Vicky Roy (born 1987) is a photographer from Purulia, West Bengal, India.

== Early life ==
At the age of 11, Roy ran away from home to New Delhi He worked as a dishwasher and rag picker at the New Delhi railway station for months until a doctor referred him to the Salaam Balak non-governmental organisation (NGO). In the NGO, Roy met a British photographer who became his inspiration. At the age of 18, the NGO presented a camera to him, and he left after getting an apprenticeship with Anay Mann.

== Career ==
Street Dreams was his first solo photography exhibition in 2007, and was held at the India Habitat Centre in New Delhi.

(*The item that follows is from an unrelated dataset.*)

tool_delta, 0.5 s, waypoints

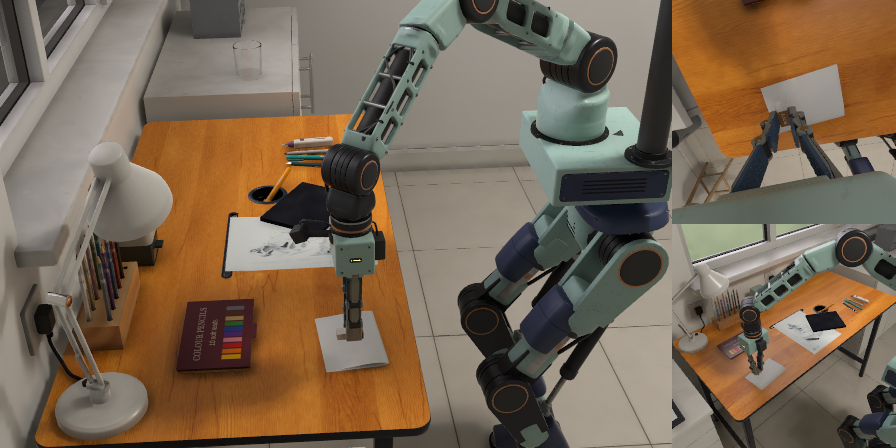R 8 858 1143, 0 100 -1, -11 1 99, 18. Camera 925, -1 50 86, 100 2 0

During the 2013 Delhi Photo Festival, the Nazar Foundation released Home Street Home, his first monograph. In 2017, his first solo show was showcased at the Vadehra Art Gallery, titled This Scarred Land: New Mountainscapes. In 2018, he was a part of the Houston FotoFest Biennial and Kochi-Muziris Biennale.

In 2014, he was awarded the MIT Media Fellowship. In 2016, he featured in the Forbes Asia "30 under 30" list. In 2019, he debuted at the Asia Society Texas Center (ASTC) with Scraping the Sky: Photographs by Vicky Roy.